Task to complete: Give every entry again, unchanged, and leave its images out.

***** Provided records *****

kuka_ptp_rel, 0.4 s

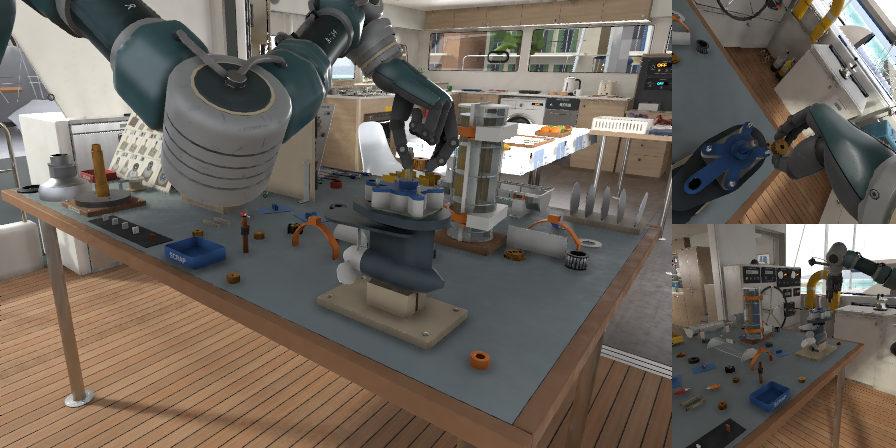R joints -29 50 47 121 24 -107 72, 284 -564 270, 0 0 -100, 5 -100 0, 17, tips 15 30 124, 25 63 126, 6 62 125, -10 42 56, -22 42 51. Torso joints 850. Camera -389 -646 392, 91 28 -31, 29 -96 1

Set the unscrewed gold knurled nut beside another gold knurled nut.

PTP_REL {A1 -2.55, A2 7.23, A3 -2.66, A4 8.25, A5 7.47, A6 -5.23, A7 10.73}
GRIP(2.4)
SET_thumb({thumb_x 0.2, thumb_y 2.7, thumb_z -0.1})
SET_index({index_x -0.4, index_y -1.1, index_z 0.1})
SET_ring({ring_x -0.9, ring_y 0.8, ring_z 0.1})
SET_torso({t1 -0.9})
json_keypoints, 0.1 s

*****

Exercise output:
kuka_ptp_rel, 0.4 s

R joints -29 50 47 121 24 -107 72, 284 -564 270, 0 0 -100, 5 -100 0, 17, tips 15 30 124, 25 63 126, 6 62 125, -10 42 56, -22 42 51. Torso joints 850. Camera -389 -646 392, 91 28 -31, 29 -96 1

Set the unscrewed gold knurled nut beside another gold knurled nut.

PTP_REL {A1 -2.55, A2 7.23, A3 -2.66, A4 8.25, A5 7.47, A6 -5.23, A7 10.73}
GRIP(2.4)
SET_thumb({thumb_x 0.2, thumb_y 2.7, thumb_z -0.1})
SET_index({index_x -0.4, index_y -1.1, index_z 0.1})
SET_ring({ring_x -0.9, ring_y 0.8, ring_z 0.1})
SET_torso({t1 -0.9})
json_keypoints, 0.1 s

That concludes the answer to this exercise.